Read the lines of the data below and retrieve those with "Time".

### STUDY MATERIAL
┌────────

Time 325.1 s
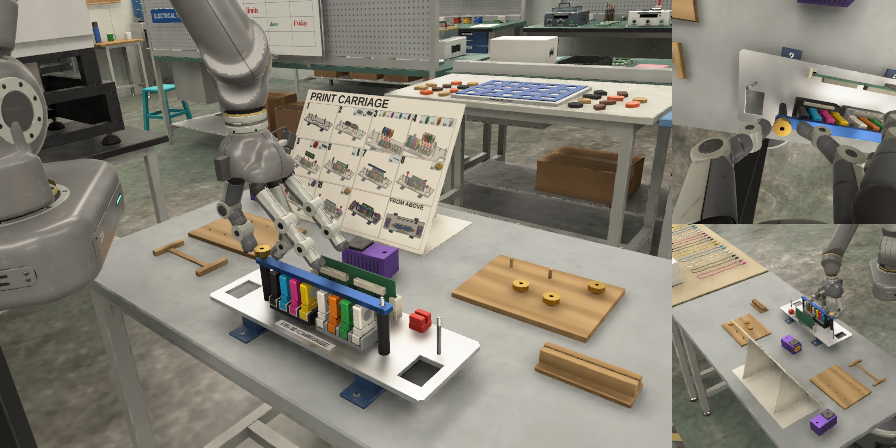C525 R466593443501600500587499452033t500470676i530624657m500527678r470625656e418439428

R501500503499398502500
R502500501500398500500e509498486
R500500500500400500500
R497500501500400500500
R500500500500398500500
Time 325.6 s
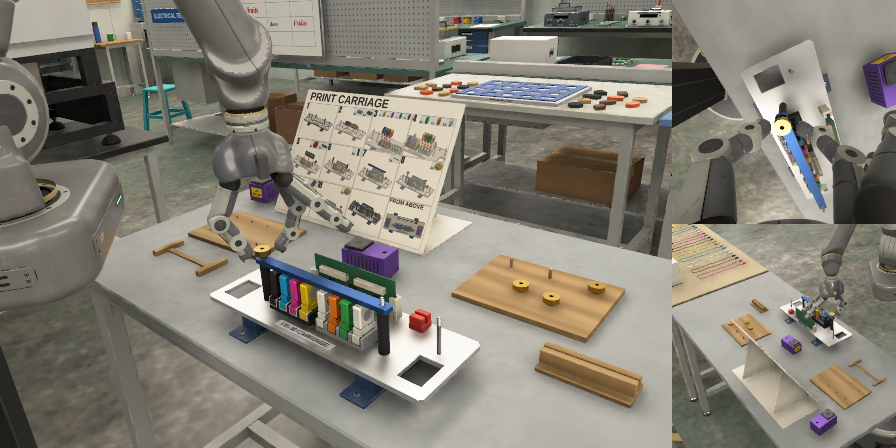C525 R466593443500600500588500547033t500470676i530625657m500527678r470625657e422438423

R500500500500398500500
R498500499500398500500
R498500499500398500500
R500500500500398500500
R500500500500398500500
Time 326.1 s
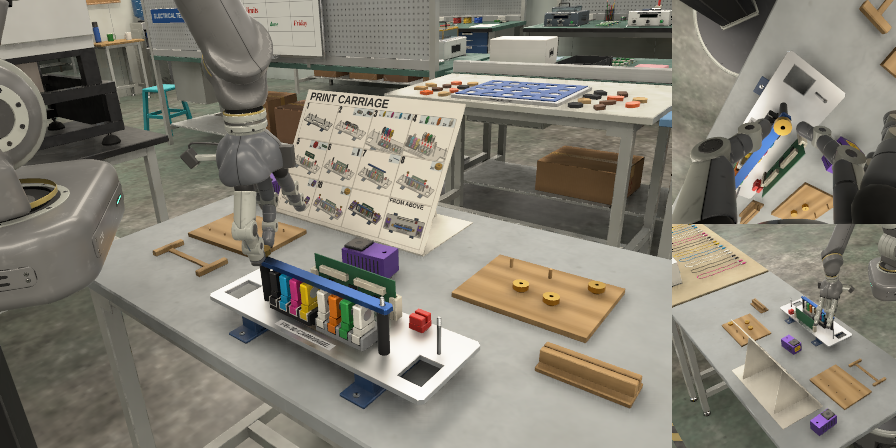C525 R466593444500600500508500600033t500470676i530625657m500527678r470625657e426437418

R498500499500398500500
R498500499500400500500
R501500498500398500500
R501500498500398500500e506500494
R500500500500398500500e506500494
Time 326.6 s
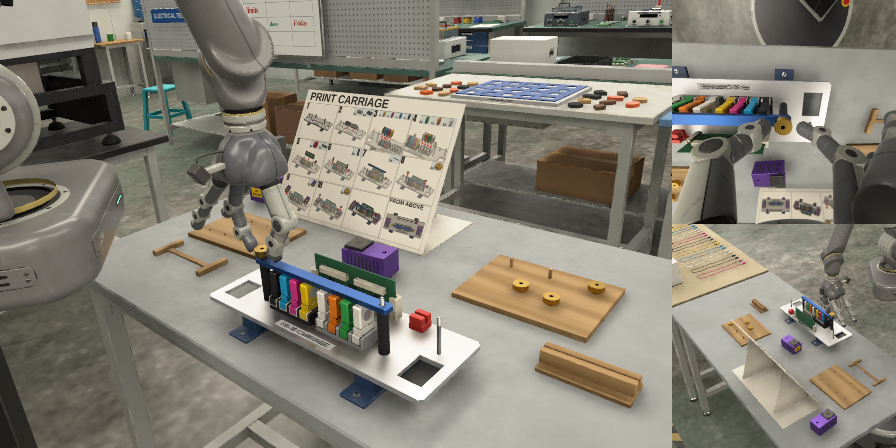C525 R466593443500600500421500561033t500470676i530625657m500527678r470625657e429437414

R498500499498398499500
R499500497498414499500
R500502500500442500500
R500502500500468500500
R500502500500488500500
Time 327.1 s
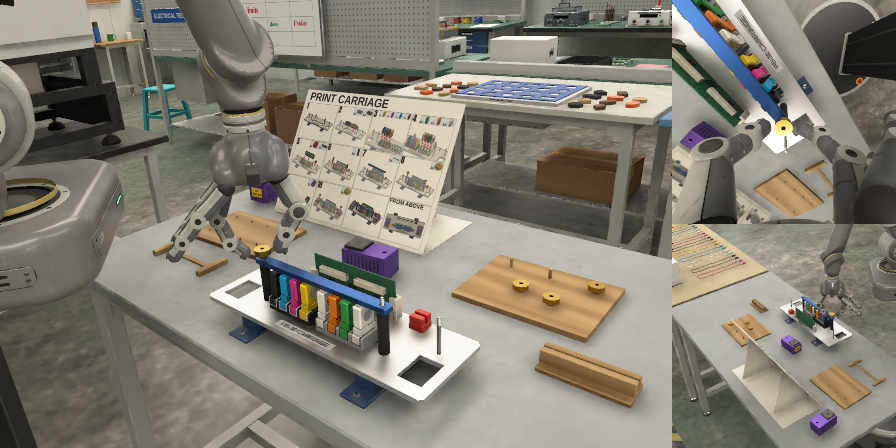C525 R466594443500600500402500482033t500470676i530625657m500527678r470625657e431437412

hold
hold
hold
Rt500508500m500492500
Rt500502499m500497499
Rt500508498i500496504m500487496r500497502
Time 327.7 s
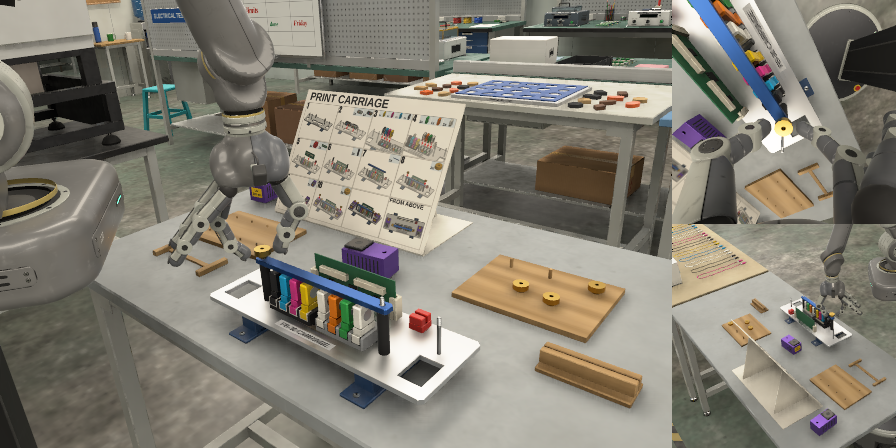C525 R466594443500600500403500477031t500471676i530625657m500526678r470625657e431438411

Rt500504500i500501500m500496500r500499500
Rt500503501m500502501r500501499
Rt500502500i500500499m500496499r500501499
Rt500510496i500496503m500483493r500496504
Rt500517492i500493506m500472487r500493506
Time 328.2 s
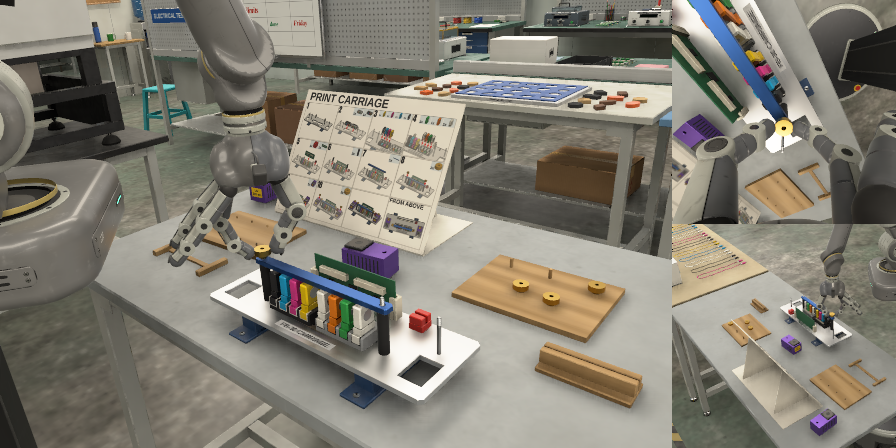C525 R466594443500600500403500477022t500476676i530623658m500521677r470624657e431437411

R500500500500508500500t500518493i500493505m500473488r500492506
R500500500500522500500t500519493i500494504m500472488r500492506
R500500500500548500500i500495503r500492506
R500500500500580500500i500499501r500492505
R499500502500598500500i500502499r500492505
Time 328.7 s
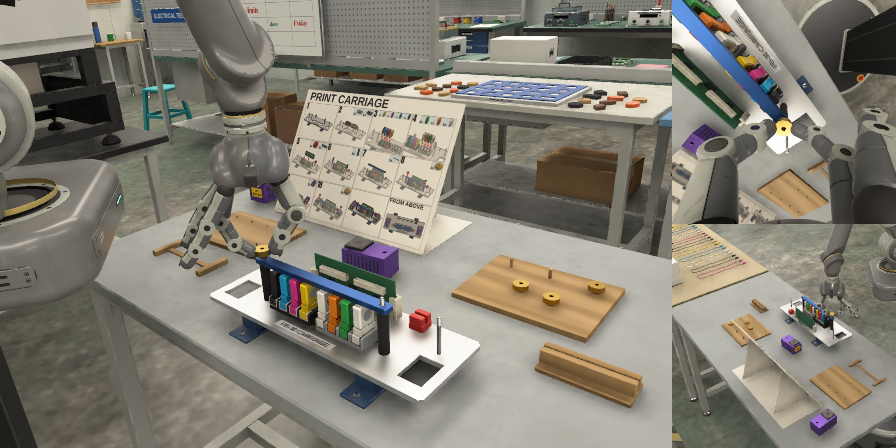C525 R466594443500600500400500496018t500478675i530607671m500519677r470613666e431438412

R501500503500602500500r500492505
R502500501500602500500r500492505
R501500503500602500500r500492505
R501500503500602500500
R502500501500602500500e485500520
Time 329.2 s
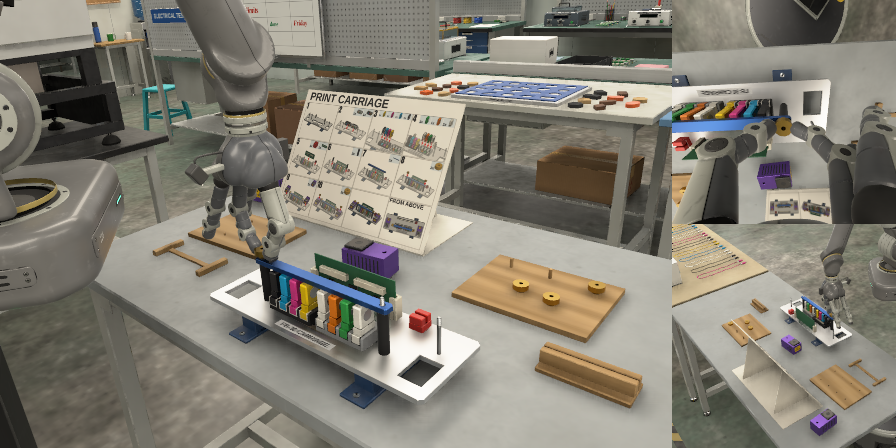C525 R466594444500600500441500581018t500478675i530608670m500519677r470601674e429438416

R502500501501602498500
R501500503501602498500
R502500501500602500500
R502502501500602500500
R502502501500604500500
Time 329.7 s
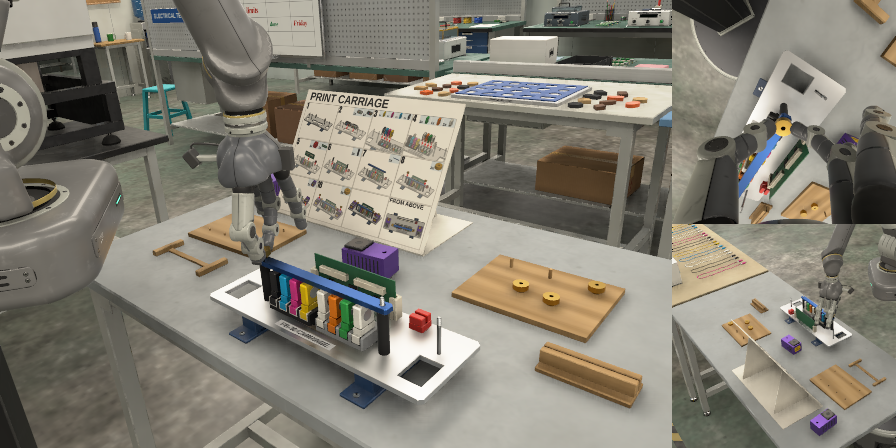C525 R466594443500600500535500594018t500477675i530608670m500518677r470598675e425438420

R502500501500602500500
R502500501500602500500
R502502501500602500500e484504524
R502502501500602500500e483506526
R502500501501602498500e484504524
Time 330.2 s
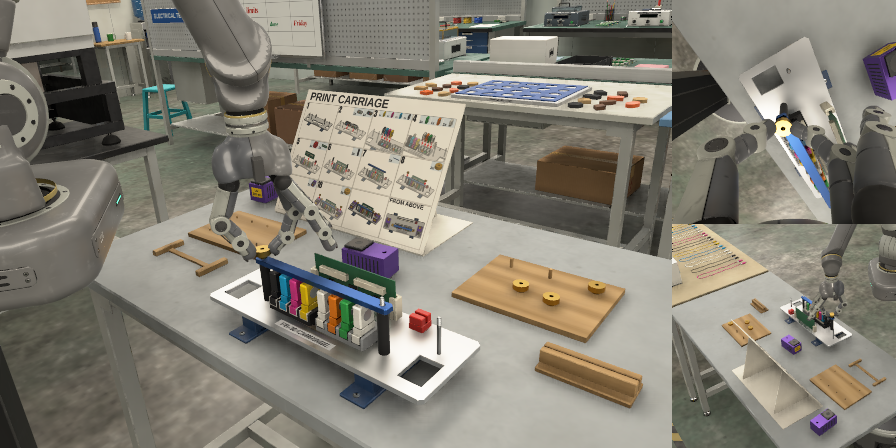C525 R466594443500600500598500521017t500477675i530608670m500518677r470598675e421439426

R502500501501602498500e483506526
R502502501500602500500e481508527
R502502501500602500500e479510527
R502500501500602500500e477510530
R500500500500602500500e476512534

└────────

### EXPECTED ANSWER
Time 325.1 s
Time 325.6 s
Time 326.1 s
Time 326.6 s
Time 327.1 s
Time 327.7 s
Time 328.2 s
Time 328.7 s
Time 329.2 s
Time 329.7 s
Time 330.2 s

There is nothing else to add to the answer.